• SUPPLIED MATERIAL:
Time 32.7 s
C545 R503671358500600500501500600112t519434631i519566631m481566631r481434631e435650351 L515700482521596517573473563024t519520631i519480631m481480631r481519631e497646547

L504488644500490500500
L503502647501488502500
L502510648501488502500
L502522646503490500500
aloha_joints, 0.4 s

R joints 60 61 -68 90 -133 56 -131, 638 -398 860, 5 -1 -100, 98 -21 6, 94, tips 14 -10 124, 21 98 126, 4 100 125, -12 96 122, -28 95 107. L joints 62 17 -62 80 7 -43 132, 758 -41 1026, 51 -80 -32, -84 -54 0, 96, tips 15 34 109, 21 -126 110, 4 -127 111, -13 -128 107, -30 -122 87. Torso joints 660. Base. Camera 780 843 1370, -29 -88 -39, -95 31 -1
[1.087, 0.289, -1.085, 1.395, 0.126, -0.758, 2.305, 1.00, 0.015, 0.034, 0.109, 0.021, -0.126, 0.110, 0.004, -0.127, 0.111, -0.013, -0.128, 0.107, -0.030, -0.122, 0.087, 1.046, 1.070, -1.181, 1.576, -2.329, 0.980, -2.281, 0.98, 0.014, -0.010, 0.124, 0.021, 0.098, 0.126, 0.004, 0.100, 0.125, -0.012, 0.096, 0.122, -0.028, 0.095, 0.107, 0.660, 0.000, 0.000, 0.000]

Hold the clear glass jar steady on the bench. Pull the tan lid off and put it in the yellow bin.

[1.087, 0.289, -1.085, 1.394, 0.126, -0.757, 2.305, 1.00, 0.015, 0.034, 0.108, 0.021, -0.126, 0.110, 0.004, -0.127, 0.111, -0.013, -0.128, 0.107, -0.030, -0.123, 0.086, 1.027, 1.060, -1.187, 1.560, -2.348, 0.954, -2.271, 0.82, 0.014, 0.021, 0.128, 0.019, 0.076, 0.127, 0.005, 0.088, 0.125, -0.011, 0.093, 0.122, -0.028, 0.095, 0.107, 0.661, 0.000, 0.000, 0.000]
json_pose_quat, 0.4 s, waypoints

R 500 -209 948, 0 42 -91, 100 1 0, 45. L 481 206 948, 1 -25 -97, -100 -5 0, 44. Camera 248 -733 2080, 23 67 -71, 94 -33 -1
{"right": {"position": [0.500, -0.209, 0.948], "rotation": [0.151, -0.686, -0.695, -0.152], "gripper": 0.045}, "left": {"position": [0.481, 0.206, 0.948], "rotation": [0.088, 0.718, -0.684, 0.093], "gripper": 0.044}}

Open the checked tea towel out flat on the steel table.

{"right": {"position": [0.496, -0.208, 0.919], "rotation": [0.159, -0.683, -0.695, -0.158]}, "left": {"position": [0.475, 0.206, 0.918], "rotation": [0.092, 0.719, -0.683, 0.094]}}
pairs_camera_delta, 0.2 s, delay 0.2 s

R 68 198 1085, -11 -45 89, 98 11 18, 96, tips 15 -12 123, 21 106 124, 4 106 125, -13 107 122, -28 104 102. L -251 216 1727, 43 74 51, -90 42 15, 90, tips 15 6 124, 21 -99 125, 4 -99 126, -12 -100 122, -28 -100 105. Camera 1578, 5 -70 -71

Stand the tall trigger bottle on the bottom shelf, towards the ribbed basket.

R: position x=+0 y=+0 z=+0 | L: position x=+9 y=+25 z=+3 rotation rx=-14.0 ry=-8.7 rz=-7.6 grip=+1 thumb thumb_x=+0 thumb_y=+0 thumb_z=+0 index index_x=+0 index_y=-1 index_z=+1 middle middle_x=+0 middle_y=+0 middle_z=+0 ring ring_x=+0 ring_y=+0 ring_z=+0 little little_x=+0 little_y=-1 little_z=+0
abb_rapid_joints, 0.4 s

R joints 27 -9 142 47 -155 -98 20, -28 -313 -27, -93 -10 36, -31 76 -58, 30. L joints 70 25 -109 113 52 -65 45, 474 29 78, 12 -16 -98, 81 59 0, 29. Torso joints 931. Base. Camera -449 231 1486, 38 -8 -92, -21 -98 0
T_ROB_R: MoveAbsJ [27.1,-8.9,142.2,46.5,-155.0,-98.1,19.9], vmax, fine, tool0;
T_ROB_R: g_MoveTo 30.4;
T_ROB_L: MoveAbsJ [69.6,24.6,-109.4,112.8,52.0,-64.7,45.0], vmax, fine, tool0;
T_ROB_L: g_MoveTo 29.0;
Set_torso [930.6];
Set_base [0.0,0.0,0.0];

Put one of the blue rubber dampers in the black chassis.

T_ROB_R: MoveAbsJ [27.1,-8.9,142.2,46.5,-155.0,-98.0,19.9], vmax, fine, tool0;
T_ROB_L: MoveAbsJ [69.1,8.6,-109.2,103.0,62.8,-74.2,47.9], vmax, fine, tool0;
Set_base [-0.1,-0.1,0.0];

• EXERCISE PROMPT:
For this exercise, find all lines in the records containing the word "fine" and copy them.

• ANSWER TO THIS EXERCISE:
T_ROB_R: MoveAbsJ [27.1,-8.9,142.2,46.5,-155.0,-98.1,19.9], vmax, fine, tool0;
T_ROB_L: MoveAbsJ [69.6,24.6,-109.4,112.8,52.0,-64.7,45.0], vmax, fine, tool0;
T_ROB_R: MoveAbsJ [27.1,-8.9,142.2,46.5,-155.0,-98.0,19.9], vmax, fine, tool0;
T_ROB_L: MoveAbsJ [69.1,8.6,-109.2,103.0,62.8,-74.2,47.9], vmax, fine, tool0;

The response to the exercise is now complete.